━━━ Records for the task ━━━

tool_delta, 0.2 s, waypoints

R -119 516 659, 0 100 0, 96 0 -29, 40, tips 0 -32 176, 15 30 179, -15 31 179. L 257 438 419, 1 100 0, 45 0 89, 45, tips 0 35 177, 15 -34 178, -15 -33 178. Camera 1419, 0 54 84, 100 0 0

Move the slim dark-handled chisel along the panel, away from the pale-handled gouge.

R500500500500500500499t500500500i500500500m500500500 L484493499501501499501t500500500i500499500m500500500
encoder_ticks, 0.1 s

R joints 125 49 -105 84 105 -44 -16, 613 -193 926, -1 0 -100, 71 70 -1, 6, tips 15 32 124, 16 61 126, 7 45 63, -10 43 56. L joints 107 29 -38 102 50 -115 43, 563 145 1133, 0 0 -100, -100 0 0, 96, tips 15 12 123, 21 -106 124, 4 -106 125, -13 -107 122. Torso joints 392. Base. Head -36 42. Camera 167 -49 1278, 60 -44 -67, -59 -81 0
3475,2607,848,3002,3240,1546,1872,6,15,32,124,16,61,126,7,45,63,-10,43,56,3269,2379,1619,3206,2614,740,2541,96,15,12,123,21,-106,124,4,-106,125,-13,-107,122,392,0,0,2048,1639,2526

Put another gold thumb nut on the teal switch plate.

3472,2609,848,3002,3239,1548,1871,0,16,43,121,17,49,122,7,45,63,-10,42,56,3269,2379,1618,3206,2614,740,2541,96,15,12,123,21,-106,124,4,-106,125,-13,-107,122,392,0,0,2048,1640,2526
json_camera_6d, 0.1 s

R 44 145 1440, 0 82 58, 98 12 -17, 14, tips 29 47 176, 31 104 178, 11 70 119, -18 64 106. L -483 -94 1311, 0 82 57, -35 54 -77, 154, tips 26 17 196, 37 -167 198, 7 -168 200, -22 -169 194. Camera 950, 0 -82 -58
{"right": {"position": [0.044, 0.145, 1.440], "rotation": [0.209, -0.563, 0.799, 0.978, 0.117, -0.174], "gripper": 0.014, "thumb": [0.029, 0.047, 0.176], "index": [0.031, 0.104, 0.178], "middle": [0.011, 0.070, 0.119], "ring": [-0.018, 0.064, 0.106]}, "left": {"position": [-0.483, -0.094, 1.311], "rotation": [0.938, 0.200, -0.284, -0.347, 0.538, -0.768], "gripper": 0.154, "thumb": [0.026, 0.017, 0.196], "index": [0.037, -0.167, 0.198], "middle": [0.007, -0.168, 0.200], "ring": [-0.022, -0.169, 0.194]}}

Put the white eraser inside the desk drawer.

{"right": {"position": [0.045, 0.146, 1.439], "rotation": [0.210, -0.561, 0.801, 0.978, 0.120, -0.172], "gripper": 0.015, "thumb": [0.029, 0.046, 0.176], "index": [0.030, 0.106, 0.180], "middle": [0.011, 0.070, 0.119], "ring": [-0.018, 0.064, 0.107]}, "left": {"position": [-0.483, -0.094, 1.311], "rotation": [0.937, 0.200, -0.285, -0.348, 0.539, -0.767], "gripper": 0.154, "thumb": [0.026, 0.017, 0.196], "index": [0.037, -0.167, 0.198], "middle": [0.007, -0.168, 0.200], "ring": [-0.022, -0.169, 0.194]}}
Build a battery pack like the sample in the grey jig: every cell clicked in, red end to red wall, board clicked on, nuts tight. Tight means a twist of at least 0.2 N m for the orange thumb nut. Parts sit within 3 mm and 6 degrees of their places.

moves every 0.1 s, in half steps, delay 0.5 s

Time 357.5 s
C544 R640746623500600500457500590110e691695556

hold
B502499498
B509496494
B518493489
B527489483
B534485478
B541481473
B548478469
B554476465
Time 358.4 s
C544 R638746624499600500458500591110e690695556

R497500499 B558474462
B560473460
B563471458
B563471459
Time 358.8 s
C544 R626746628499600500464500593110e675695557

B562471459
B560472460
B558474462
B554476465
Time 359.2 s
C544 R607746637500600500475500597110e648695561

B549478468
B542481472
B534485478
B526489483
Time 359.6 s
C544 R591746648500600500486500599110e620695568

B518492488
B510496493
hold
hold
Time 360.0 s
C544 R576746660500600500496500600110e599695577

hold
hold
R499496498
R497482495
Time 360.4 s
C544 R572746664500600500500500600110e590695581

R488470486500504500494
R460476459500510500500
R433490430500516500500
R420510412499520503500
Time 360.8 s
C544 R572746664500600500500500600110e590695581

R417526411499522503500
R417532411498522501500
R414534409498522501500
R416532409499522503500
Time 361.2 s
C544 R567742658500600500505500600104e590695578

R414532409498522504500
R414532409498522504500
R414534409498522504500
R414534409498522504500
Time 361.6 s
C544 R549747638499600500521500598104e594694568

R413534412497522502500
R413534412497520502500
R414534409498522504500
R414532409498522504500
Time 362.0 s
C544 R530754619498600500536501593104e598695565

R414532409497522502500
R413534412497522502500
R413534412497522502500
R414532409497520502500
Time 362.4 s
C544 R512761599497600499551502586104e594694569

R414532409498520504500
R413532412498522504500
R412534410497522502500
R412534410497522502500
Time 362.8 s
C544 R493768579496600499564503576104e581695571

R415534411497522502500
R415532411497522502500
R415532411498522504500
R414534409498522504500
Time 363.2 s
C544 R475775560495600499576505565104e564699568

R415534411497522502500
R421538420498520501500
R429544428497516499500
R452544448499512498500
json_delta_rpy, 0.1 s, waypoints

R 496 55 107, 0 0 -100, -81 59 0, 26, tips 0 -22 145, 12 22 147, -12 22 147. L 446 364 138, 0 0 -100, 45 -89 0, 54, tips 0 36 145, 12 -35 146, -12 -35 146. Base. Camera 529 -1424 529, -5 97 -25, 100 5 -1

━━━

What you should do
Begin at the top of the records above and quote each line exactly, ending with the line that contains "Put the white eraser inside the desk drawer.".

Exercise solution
tool_delta, 0.2 s, waypoints

R -119 516 659, 0 100 0, 96 0 -29, 40, tips 0 -32 176, 15 30 179, -15 31 179. L 257 438 419, 1 100 0, 45 0 89, 45, tips 0 35 177, 15 -34 178, -15 -33 178. Camera 1419, 0 54 84, 100 0 0

Move the slim dark-handled chisel along the panel, away from the pale-handled gouge.

R500500500500500500499t500500500i500500500m500500500 L484493499501501499501t500500500i500499500m500500500
encoder_ticks, 0.1 s

R joints 125 49 -105 84 105 -44 -16, 613 -193 926, -1 0 -100, 71 70 -1, 6, tips 15 32 124, 16 61 126, 7 45 63, -10 43 56. L joints 107 29 -38 102 50 -115 43, 563 145 1133, 0 0 -100, -100 0 0, 96, tips 15 12 123, 21 -106 124, 4 -106 125, -13 -107 122. Torso joints 392. Base. Head -36 42. Camera 167 -49 1278, 60 -44 -67, -59 -81 0
3475,2607,848,3002,3240,1546,1872,6,15,32,124,16,61,126,7,45,63,-10,43,56,3269,2379,1619,3206,2614,740,2541,96,15,12,123,21,-106,124,4,-106,125,-13,-107,122,392,0,0,2048,1639,2526

Put another gold thumb nut on the teal switch plate.

3472,2609,848,3002,3239,1548,1871,0,16,43,121,17,49,122,7,45,63,-10,42,56,3269,2379,1618,3206,2614,740,2541,96,15,12,123,21,-106,124,4,-106,125,-13,-107,122,392,0,0,2048,1640,2526
json_camera_6d, 0.1 s

R 44 145 1440, 0 82 58, 98 12 -17, 14, tips 29 47 176, 31 104 178, 11 70 119, -18 64 106. L -483 -94 1311, 0 82 57, -35 54 -77, 154, tips 26 17 196, 37 -167 198, 7 -168 200, -22 -169 194. Camera 950, 0 -82 -58
{"right": {"position": [0.044, 0.145, 1.440], "rotation": [0.209, -0.563, 0.799, 0.978, 0.117, -0.174], "gripper": 0.014, "thumb": [0.029, 0.047, 0.176], "index": [0.031, 0.104, 0.178], "middle": [0.011, 0.070, 0.119], "ring": [-0.018, 0.064, 0.106]}, "left": {"position": [-0.483, -0.094, 1.311], "rotation": [0.938, 0.200, -0.284, -0.347, 0.538, -0.768], "gripper": 0.154, "thumb": [0.026, 0.017, 0.196], "index": [0.037, -0.167, 0.198], "middle": [0.007, -0.168, 0.200], "ring": [-0.022, -0.169, 0.194]}}

Put the white eraser inside the desk drawer.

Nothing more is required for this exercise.